Of course, I happily married her, and gave her my heart in as full and true a ritual as I could, complete with the legal endorsement on behalf of our clergy. And I steeled myself that when the opportunity came, when the iron was hot, I would act to make that same moment a reality for those I love.

As a witch, love is essential to my faith. In my faith I work to build intimate relationships with fellow clergy, with my coven mates and tradition members, with the gods I worship, with the elemental spirits who make up this world. Every one of those relationships requires self-evaluation, an understanding of what I give those I love, what self I offer and how that serves their needs and fosters a world build on the sort of love I hope to share.

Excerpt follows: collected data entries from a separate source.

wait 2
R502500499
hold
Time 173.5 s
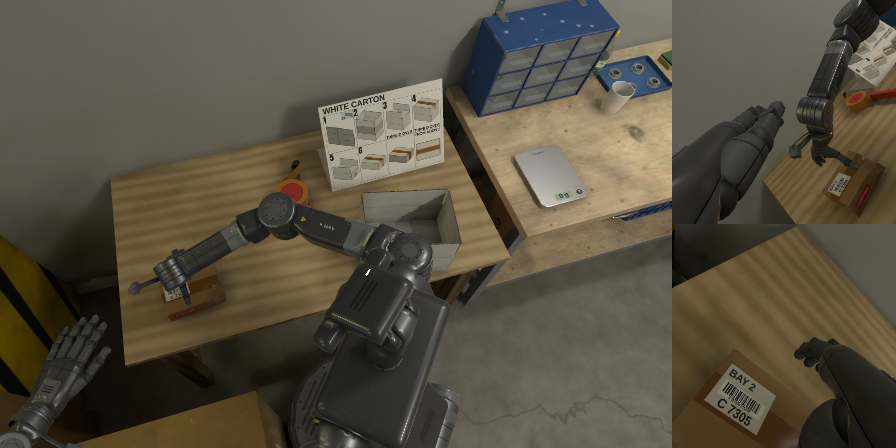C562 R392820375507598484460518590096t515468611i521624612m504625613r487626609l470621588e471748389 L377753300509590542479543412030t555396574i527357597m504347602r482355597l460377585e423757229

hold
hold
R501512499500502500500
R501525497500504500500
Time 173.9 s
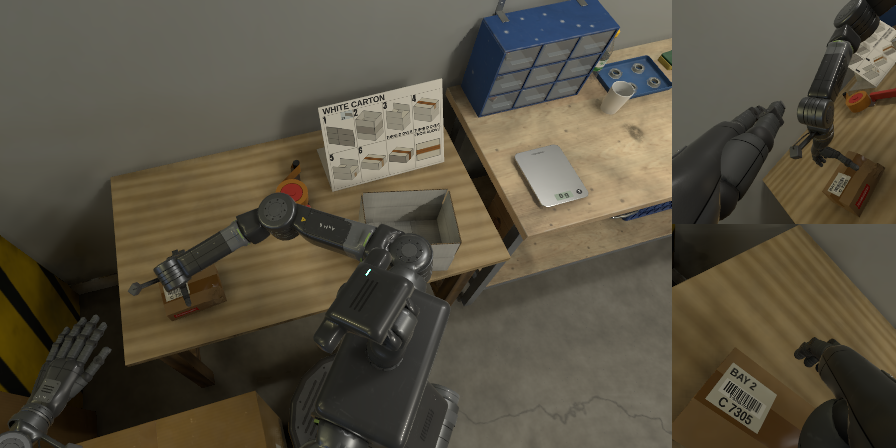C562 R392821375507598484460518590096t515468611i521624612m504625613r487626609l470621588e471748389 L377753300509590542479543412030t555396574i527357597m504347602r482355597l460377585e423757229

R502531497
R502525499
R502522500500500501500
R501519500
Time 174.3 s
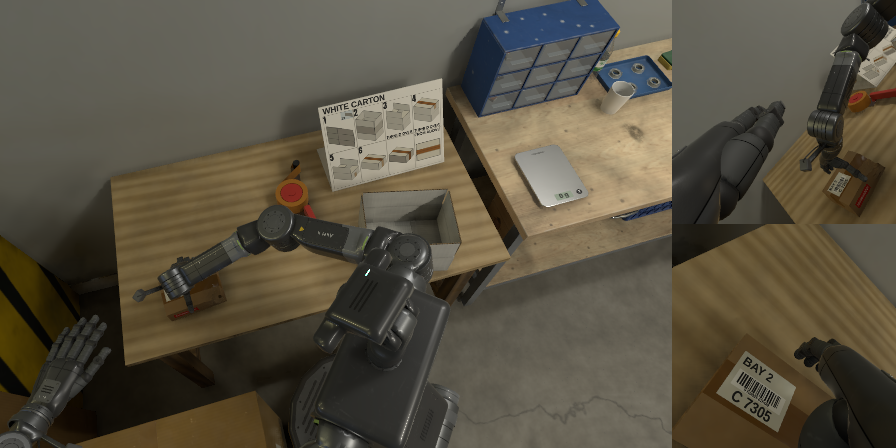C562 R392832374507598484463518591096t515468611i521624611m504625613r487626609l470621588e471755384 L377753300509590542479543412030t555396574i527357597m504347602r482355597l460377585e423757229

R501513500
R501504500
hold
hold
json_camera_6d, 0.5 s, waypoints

As relationships need attention to continue to grow, I take time to walk with particular spirits, and in the year this amendment was pending, was my year with fire. Naturally, in the light of this amendment, I was drawn to focus on fire as that nurturing and nourishing spirit of love, the heart of the gods, the lust of Pan and the solace of Hera, the spirit which drives our connection as lovers, mates and partners throughout out lives. And in service to that spirit, I put aside a night a week to make phone calls, to knock on doors, to talk to individual Minnesotans about what love means to us, about what marriage means to us… and about our many friends, sisters, teachers, grandfathers, students, and more, singled out by this amendment as unfit for the joy and dignity framed by that word.

Minnesota heard that conversation. They embraced the emotional spirit of nurturing and dignity that I see as the spirit of fire, the heart of the goddess. While Minnesota did not act in the goddess’s name (It’d be hubris and plain ignorance to assume they all share my faith), they recognized the values I draw from my faith are values they share.

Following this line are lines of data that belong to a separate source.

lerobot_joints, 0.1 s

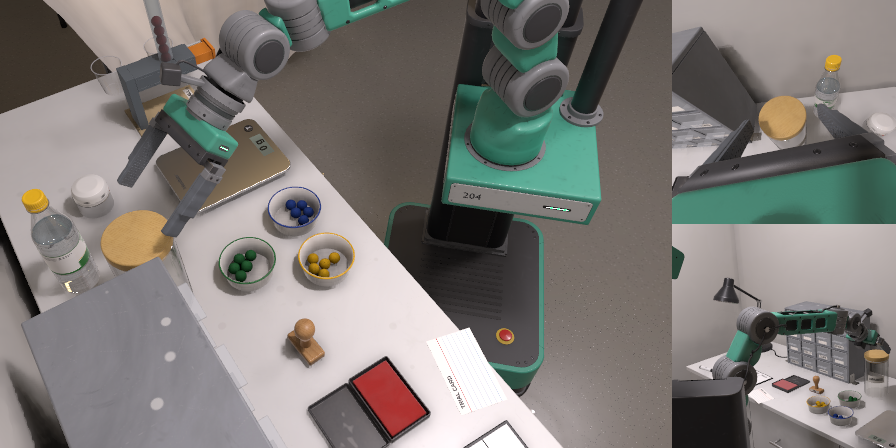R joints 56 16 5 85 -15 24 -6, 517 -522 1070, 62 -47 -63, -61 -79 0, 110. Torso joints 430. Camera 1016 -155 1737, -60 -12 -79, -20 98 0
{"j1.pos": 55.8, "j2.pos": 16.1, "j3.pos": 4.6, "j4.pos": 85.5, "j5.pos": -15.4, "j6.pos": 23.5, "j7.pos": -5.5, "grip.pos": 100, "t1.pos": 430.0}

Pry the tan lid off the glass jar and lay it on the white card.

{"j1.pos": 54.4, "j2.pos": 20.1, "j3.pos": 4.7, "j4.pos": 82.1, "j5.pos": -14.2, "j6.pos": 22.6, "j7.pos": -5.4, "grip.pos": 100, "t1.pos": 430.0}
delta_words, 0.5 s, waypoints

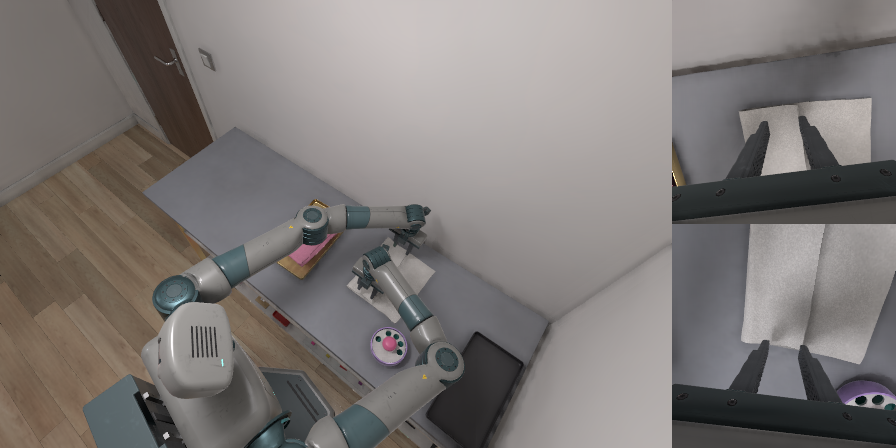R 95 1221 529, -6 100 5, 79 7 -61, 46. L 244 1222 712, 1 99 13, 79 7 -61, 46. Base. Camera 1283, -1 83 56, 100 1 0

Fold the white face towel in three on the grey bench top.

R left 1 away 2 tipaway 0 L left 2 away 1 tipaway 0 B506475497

And they honored my freedom of conscience, my freedom of faith. As a worshiper and as a priest, I have been told by Minnesota that the beliefs of my community will not be Constitutionally banned. That’s a beautiful thing to hear, and was a great first step. And Minnesotans joyfully continued that conversation – they told their legislators what marriage means, whom in their life it would affect for the better, and our laws were re-framed so that every couple would be treated with dignity. So that every priestess and priest in our community would be given the freedom of conscience to endorse the couples who present themselves to us honestly as committed families.

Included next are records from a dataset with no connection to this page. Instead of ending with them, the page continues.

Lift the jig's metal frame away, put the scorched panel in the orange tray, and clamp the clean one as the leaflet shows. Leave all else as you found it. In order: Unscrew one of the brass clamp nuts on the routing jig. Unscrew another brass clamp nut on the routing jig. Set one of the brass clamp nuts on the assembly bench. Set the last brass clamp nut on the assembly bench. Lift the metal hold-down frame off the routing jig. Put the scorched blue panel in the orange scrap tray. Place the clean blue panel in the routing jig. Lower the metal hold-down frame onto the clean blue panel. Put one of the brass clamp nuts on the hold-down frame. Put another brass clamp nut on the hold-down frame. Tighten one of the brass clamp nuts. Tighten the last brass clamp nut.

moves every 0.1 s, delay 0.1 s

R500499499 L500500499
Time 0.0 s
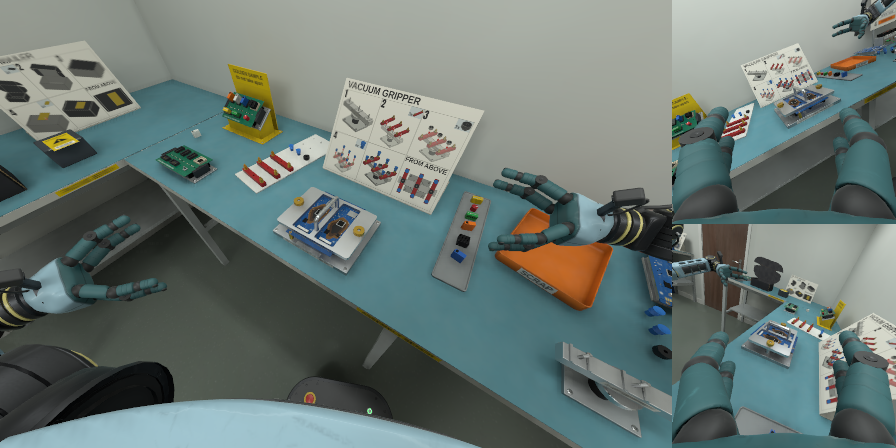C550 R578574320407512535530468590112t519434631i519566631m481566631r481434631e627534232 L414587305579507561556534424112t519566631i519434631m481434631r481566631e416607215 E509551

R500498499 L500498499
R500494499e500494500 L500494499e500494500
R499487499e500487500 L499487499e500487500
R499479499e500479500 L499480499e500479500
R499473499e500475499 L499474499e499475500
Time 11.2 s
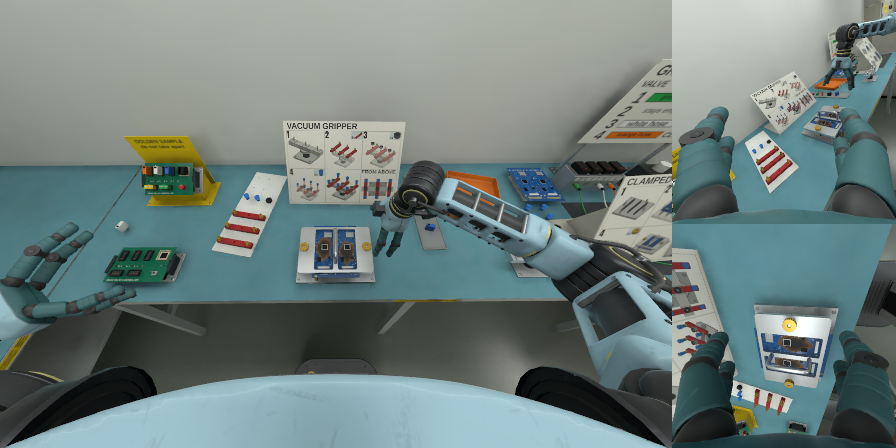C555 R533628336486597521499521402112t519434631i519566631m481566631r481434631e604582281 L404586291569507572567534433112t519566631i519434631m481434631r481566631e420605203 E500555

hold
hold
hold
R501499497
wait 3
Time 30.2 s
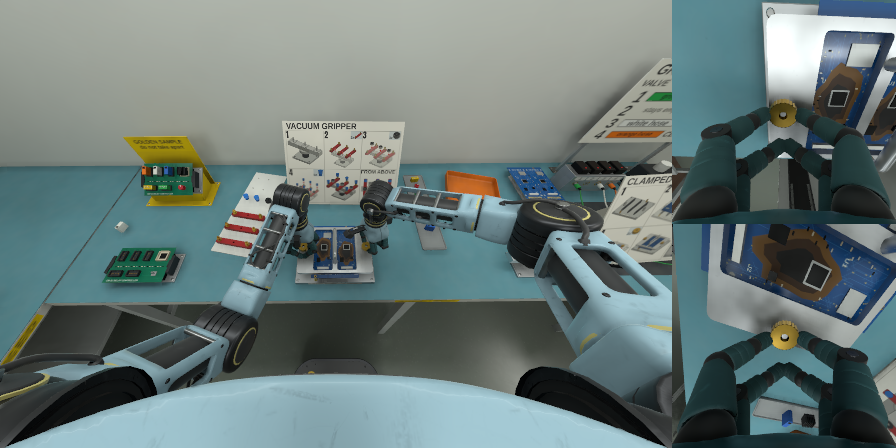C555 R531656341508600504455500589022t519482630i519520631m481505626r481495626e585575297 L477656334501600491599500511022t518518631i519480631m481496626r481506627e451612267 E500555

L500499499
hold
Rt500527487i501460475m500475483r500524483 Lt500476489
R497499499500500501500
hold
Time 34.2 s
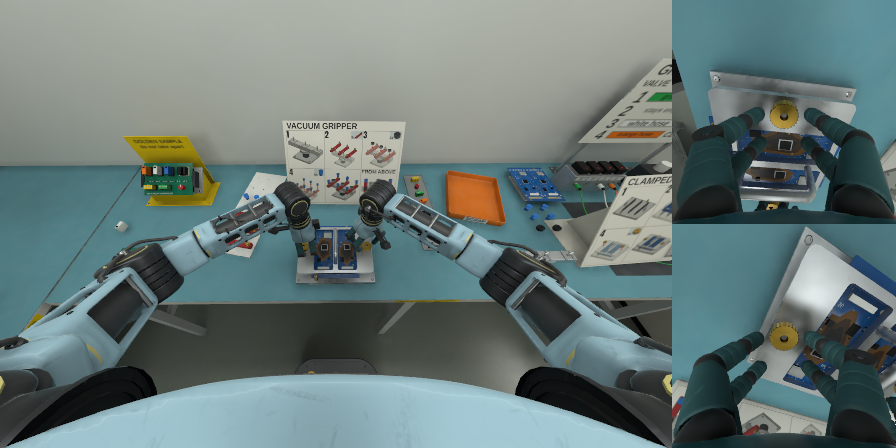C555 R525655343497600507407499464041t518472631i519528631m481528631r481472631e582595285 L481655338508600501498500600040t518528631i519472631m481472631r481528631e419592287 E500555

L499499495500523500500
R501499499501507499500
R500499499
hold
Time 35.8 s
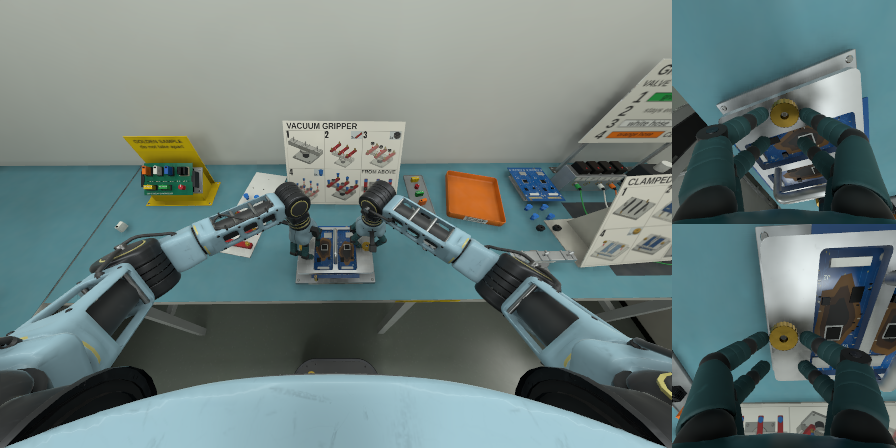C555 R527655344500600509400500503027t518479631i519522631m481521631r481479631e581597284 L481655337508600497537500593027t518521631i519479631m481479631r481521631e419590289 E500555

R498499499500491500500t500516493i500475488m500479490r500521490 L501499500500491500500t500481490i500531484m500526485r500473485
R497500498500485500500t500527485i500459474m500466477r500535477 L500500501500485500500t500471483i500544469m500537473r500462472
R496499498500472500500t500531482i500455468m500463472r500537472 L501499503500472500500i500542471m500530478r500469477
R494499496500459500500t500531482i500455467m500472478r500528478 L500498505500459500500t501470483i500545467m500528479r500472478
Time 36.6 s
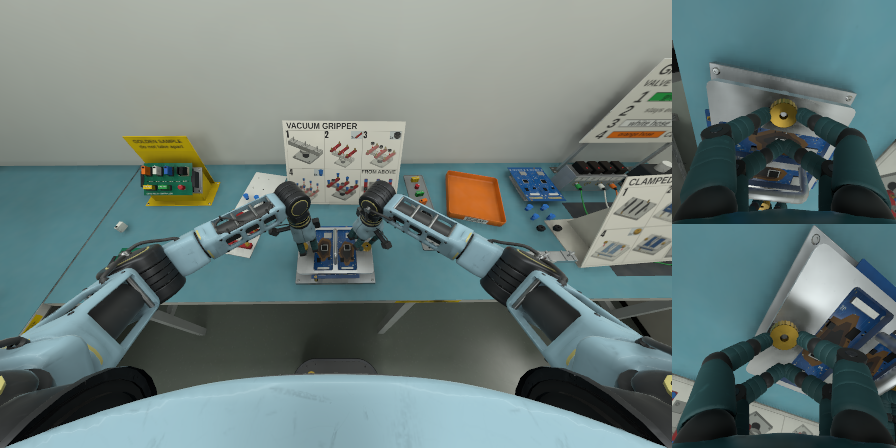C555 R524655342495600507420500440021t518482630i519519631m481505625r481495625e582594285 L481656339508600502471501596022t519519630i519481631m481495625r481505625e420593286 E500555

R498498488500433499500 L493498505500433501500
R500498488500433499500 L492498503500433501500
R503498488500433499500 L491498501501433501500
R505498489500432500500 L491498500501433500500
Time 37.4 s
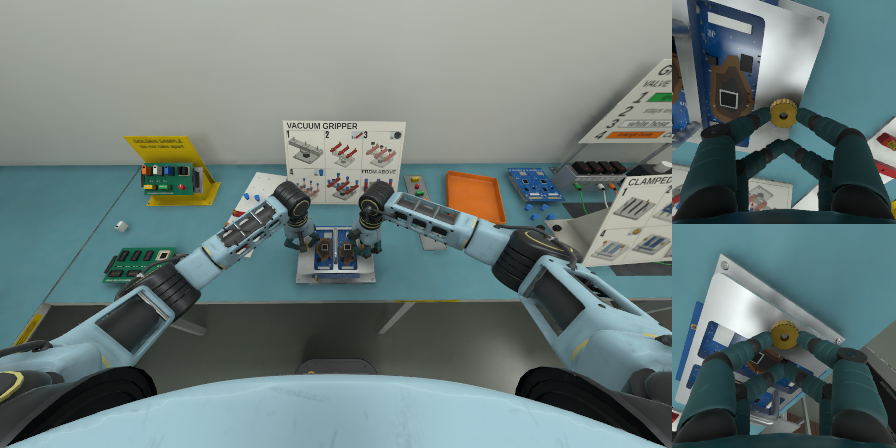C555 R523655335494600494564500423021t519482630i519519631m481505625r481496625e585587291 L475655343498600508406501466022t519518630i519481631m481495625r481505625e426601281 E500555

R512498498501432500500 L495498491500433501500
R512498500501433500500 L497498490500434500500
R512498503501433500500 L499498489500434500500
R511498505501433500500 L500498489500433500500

One week ago I stood before the doors of our House of Representatives and sang with joy as they voted to recognize our dignity as clergy and as families. I am overjoyed. Minnesota has been engulfed in that nourishing fire, has embraced what I see as the patient love of the goddess in each of our hearts, and has declared, in harmony with words which inspire our traditional roots: “Love is the Law!” And yes, my friends, that is love under will. Thank you all for the will you have committed to seeing this through. I know I was not alone in my prayers, magic, and commitment of time and attention. And I am grateful that Minnesota’s work has settled on joy, and dignity, and that our religious choices as followers of a minority faith, will in one way be shown greater respect in the state I lovingly call home.

Jay Linnell (Charles Wallace Murry) is a member of Spiral Tor Coven of Blue Star, and Membership Officer of COG Northern Dawn in Minneapolis.